User Guide¶
This guide mirrors the current UI and explains how each page maps to the workflow.
Navigation overview¶
The left navigation includes: - Dashboard - Documents - Duplicates - Bulk Wizard - AI Processing - Settings
Dashboard¶
The Dashboard provides: - System health and connection status - Summary stats (total documents, duplicate groups, reviewed groups) - Document Sync controls and sync status - Processing controls for deduplication analysis - Active and recent batch operations - Potential storage savings estimate
Use this page as your main status hub.
Documents¶
The Documents page is a library overview, not a list view. It reports: - Total document counts and OCR coverage - Organization stats (tags, correspondents, document types) - Size distribution and sync recency
Refresh to update metrics after large syncs.
Processing controls (Sync + Analysis)¶
The Dashboard includes two processing panels:
1) Document Sync - Sync Documents: imports new items only - Force Refresh: deletes local documents and duplicate analysis results, then re-imports everything from Paperless-NGX
Sync is disabled while analysis is running. After a Force Refresh, run analysis again to refresh duplicate groups.
2) Deduplication Analysis - Similarity threshold: overrides the default for this run - Document limit: useful for testing subsets - Force rebuild: deletes existing duplicate groups and re-analyzes all documents
Progress updates arrive via WebSocket. If the connection drops, the analysis continues server-side and you can refresh status later.
Duplicates¶
This page is where you review and resolve duplicate groups.

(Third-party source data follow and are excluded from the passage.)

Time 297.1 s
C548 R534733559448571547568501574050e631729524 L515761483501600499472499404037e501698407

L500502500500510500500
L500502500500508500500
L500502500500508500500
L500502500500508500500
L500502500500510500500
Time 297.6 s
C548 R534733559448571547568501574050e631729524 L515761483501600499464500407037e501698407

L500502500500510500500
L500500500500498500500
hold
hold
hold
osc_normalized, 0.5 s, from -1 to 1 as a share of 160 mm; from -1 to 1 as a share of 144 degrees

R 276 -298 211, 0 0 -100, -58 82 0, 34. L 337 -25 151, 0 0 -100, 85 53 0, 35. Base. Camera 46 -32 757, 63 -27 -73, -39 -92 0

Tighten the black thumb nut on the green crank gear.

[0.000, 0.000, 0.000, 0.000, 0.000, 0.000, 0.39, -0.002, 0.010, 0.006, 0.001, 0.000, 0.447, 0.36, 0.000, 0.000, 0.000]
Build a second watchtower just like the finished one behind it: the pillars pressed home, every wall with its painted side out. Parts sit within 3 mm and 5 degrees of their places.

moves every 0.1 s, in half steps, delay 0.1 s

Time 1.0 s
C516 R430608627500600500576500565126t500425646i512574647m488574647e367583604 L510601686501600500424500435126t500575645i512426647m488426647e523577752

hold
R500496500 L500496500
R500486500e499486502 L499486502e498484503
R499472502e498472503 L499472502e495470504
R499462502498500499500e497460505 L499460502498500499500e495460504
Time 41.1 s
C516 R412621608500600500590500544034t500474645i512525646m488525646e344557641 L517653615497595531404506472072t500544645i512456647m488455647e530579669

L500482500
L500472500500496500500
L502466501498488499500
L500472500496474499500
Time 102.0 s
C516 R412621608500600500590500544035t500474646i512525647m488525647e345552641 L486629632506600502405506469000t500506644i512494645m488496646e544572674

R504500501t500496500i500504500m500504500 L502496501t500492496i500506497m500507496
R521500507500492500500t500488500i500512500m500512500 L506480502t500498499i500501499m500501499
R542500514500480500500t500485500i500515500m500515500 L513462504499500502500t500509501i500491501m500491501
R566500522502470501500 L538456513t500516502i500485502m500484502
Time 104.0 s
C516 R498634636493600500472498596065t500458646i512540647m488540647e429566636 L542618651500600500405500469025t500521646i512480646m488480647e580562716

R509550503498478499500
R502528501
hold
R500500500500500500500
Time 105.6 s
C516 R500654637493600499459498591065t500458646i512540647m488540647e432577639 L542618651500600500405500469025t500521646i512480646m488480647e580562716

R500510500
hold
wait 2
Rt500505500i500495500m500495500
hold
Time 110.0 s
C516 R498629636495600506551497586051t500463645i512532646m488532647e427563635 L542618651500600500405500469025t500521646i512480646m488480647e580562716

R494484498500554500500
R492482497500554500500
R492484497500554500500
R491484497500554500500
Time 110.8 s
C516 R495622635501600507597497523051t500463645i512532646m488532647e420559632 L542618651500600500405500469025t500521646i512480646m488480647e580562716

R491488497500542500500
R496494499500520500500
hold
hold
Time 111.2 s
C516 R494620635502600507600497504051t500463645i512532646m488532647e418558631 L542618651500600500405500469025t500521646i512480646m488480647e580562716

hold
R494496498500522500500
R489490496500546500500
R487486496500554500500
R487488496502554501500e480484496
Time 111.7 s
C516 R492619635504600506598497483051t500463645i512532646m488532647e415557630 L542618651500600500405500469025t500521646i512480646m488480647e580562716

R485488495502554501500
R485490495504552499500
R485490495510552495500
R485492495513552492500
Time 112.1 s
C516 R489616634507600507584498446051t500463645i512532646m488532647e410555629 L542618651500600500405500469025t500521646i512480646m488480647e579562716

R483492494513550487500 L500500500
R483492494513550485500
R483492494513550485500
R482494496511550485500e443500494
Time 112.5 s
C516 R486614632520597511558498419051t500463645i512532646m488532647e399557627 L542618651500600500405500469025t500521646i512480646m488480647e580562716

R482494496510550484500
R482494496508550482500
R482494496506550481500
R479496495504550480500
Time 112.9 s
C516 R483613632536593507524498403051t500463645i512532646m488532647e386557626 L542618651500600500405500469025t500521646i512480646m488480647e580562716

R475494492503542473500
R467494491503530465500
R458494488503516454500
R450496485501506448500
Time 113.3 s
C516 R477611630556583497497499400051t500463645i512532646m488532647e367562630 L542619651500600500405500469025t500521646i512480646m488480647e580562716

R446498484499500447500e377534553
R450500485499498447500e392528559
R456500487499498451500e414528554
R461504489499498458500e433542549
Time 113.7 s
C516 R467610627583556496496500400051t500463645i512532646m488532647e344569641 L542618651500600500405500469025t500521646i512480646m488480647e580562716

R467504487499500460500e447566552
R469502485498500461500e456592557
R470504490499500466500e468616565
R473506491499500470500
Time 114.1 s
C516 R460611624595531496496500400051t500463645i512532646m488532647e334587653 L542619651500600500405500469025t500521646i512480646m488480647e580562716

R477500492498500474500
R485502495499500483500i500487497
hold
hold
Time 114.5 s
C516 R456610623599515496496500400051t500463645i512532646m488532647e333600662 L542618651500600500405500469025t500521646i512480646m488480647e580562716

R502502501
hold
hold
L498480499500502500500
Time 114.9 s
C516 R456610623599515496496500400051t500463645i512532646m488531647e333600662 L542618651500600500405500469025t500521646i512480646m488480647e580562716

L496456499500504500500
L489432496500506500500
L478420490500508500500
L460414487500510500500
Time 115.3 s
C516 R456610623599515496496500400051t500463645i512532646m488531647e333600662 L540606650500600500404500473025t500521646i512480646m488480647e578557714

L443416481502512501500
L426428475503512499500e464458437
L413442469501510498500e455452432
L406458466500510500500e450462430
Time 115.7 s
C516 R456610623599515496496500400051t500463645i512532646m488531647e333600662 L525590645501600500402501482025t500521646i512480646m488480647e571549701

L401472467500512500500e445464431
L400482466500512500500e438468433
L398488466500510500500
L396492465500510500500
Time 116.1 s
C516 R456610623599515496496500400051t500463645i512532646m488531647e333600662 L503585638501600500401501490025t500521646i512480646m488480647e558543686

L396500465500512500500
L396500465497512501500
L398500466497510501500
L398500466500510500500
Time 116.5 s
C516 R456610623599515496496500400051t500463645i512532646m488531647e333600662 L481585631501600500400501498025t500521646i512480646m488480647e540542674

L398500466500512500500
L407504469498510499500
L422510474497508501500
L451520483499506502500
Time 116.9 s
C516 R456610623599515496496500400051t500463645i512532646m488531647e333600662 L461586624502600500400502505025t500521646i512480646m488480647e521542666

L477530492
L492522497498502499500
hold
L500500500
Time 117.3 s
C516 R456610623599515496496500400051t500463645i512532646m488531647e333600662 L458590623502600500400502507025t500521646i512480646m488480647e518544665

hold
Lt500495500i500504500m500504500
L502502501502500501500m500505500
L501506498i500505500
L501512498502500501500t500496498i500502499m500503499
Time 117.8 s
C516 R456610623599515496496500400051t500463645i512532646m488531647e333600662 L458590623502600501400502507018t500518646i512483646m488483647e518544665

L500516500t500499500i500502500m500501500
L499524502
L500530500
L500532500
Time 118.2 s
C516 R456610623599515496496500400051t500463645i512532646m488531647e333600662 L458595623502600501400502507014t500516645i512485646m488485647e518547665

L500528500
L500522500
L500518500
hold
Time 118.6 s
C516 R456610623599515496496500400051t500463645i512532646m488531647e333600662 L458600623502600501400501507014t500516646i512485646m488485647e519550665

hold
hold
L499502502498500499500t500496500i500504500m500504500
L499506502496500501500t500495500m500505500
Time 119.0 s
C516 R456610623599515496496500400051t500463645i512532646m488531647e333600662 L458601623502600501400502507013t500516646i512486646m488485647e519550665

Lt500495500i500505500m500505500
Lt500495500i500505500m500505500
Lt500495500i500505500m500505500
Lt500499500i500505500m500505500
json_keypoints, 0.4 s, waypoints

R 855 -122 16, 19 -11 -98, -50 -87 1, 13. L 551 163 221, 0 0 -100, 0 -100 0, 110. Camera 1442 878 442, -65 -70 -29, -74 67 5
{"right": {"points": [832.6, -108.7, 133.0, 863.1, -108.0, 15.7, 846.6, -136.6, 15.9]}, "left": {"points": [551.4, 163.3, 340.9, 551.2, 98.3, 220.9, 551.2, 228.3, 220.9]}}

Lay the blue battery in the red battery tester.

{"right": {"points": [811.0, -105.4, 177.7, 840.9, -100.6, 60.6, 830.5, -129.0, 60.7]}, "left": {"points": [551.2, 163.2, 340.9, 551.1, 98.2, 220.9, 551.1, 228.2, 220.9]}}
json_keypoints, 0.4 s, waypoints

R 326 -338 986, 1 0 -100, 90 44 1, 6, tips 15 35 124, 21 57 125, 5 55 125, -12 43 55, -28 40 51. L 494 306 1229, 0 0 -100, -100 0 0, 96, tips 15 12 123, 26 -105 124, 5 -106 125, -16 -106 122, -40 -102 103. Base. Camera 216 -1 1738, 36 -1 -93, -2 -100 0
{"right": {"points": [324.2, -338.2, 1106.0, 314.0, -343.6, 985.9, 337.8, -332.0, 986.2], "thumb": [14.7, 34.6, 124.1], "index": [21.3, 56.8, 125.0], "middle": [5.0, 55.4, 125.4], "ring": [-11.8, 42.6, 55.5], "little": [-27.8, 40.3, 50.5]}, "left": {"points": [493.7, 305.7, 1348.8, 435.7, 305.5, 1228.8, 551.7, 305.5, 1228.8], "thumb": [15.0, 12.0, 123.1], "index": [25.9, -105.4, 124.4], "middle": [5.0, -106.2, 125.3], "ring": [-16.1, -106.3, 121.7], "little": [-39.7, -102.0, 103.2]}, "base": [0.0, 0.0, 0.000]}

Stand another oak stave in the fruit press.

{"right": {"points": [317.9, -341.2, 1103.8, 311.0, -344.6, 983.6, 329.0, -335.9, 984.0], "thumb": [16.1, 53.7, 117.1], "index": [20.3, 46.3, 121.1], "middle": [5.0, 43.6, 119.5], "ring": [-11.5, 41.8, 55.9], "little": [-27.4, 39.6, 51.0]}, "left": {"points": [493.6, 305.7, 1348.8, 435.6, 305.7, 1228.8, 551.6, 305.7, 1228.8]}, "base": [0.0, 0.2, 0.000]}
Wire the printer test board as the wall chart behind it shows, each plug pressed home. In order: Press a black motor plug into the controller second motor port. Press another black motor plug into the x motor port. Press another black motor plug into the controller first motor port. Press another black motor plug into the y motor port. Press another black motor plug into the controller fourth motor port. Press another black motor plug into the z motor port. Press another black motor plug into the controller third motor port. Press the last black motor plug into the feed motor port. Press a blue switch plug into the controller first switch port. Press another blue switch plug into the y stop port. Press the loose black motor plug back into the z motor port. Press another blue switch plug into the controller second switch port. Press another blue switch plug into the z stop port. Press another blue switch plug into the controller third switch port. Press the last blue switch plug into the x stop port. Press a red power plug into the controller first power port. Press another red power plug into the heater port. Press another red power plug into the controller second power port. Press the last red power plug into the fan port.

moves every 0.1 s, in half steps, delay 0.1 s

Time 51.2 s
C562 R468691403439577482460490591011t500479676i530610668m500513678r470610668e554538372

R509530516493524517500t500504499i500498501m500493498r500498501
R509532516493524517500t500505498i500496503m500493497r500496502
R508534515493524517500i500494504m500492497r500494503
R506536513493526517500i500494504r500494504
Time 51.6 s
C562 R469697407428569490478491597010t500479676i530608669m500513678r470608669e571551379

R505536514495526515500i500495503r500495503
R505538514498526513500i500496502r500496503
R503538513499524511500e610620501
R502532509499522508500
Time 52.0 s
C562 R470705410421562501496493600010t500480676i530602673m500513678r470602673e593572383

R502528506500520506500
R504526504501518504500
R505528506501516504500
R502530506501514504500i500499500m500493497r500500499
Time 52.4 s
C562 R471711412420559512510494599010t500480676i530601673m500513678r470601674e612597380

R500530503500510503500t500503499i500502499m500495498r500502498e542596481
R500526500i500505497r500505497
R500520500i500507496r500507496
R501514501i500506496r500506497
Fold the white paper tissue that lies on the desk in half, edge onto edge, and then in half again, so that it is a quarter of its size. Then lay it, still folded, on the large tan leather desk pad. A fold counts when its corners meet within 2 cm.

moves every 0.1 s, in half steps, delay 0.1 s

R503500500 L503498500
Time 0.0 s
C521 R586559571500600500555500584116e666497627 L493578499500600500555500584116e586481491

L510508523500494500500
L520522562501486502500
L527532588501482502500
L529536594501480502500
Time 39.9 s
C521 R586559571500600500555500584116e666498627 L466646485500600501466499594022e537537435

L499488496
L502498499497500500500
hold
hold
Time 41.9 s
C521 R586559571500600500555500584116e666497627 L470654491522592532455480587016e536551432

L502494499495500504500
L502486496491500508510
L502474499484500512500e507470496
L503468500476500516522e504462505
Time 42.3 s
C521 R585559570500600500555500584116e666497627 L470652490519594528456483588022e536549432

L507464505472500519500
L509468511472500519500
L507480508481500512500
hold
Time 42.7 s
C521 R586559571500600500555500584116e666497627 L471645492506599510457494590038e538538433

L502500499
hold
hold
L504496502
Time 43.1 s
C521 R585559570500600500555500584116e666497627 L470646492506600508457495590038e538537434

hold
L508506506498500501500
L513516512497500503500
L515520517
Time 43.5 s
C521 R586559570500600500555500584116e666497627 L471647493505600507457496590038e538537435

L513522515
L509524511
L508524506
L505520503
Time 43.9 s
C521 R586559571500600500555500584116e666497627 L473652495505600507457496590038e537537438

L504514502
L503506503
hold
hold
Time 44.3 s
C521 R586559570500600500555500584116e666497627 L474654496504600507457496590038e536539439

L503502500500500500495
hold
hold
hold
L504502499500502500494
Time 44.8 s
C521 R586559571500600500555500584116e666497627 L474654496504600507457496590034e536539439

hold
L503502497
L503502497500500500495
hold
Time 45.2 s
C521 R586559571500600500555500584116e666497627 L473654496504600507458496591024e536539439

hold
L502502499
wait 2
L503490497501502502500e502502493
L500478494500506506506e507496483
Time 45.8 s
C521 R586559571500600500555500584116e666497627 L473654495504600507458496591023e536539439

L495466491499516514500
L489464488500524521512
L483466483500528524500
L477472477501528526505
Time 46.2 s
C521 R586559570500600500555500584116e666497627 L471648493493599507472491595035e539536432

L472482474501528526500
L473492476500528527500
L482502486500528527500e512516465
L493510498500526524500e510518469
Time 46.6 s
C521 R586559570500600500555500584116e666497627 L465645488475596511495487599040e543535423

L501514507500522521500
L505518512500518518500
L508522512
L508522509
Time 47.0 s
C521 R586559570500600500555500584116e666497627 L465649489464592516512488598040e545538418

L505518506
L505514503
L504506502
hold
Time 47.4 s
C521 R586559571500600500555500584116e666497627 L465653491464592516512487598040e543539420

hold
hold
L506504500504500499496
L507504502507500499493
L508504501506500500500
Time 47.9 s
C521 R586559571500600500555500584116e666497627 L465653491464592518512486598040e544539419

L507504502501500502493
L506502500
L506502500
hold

Key elements: - Confidence score and per-signal breakdown - Primary document indicator - Compare view for side-by-side OCR and metadata - Mark reviewed or unreviewed without deleting anything - Delete group (removes only the group record, not documents)
Filters and sorting: - Confidence threshold and fuzzy ratio - Reviewed / unreviewed - Search by title - Facet filters for tags, correspondents, document types - Optional page count and file size ranges
Bulk actions are available when multiple groups are selected: - Mark reviewed / unreviewed - Resolve (delete non-primary documents) - Delete (same as resolve for groups)
Bulk Wizard¶
The Bulk Wizard is a guided flow for resolving high-confidence groups: 1. Filter groups by confidence, tag, correspondent, or document type 2. Select groups and preview how many documents will be deleted 3. Choose to keep primary docs and optionally mark groups reviewed
It submits a batch operation that you can monitor from the Dashboard.
AI Processing¶
AI Processing runs OpenAI on OCR text to suggest metadata. It is opt-in and requires an API key in Settings. See ai-processing.md for a full walkthrough.
Settings¶
Settings are divided into: - Paperless-NGX connection - AI Processing (OpenAI key, model, reasoning effort, OCR limit) - Deduplication settings and confidence weights - Advanced dedupe controls (LSH threshold, MinHash permutations)
Settings are stored in the application database and override environment defaults.